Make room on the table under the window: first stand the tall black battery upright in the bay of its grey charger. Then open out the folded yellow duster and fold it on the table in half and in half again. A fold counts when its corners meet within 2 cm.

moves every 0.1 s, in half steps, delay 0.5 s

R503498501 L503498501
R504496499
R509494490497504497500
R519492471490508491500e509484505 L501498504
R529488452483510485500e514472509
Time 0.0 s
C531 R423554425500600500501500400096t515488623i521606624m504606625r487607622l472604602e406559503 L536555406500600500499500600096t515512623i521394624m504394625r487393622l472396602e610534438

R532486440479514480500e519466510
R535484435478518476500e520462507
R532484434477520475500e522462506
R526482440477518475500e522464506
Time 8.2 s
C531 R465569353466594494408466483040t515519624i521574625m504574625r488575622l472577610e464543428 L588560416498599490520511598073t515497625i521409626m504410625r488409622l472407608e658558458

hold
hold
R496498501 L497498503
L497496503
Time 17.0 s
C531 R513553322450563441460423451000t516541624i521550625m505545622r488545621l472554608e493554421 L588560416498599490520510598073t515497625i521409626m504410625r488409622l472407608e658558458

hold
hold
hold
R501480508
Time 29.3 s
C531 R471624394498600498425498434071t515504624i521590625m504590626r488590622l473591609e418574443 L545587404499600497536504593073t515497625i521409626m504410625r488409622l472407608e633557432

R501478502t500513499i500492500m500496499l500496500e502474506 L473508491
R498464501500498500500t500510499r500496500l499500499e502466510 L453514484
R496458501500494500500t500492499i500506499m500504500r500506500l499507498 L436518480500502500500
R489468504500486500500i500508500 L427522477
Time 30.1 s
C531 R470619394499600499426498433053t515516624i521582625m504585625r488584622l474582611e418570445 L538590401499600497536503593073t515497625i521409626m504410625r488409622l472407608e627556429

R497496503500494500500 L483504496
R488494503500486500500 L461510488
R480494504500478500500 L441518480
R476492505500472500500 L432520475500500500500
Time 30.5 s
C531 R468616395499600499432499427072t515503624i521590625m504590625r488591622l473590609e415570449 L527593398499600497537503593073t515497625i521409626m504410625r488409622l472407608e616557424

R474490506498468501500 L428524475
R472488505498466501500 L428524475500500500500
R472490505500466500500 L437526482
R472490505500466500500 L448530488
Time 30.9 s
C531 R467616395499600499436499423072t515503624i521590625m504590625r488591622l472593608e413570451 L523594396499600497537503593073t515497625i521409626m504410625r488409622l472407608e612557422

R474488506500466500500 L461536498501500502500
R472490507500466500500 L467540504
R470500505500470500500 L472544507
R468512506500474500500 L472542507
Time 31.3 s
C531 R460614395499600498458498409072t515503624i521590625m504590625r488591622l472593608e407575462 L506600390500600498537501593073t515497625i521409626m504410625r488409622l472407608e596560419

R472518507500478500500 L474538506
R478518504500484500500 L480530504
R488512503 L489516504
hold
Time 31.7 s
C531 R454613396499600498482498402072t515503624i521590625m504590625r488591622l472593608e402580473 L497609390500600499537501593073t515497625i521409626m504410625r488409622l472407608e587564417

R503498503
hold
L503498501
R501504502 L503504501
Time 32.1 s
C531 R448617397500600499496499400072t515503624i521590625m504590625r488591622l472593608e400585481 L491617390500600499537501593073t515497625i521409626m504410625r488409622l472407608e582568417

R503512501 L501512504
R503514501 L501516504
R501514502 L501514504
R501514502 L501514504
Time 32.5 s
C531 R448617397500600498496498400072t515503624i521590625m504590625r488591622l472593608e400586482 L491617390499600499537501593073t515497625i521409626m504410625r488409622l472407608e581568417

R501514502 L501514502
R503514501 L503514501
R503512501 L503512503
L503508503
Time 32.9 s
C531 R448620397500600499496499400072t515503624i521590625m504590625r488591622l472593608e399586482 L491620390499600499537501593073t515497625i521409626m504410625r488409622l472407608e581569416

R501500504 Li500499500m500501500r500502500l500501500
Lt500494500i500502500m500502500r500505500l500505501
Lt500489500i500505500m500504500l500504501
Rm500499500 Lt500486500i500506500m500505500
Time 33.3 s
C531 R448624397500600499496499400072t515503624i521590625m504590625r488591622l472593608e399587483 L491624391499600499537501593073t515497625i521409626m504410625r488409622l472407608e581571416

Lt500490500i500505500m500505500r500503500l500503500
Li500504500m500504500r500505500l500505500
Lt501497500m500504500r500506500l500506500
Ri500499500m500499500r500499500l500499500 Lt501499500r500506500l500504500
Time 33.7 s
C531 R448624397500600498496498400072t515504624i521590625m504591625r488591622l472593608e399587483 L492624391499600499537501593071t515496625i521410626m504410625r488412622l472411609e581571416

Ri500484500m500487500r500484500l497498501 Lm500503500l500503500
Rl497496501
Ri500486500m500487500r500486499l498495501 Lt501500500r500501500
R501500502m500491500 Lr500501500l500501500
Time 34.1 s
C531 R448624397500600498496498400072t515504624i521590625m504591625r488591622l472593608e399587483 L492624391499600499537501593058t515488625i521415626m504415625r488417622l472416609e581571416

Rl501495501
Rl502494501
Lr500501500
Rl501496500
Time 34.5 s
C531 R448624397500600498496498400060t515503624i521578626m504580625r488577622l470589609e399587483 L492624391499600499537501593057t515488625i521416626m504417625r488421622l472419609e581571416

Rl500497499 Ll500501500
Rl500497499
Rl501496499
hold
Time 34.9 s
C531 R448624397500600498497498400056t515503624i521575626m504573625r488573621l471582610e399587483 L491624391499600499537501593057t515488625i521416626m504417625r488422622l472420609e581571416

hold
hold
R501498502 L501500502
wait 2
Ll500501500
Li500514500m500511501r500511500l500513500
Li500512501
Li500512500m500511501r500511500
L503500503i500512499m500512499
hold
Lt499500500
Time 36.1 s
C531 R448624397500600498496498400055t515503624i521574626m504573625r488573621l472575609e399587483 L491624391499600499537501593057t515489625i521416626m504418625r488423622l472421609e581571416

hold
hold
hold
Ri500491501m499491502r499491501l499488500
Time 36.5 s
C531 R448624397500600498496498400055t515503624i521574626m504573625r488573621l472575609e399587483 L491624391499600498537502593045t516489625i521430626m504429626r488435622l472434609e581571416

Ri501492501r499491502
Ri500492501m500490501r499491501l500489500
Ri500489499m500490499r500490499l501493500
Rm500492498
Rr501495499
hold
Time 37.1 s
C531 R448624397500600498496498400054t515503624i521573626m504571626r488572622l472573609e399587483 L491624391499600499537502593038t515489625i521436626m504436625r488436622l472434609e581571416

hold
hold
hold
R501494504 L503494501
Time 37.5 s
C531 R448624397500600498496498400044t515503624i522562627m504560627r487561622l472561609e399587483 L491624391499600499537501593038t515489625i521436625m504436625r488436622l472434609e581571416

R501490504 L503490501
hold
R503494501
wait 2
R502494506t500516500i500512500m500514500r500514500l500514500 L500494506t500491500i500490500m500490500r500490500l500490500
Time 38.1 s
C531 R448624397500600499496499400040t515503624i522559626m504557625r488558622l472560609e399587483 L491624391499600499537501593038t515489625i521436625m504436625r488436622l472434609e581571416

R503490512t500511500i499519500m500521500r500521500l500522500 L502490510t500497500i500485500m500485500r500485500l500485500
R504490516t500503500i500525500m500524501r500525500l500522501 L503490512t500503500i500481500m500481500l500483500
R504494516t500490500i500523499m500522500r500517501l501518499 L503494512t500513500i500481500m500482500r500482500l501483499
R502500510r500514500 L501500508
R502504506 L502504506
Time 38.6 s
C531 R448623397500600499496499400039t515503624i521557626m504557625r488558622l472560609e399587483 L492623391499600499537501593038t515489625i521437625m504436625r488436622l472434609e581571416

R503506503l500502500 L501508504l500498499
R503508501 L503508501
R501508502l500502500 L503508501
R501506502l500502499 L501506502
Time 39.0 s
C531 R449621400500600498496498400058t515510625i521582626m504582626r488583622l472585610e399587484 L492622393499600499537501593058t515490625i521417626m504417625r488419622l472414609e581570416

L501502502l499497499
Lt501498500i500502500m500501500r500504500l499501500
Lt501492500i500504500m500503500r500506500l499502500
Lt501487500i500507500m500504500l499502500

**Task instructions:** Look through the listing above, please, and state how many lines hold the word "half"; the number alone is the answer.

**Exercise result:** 2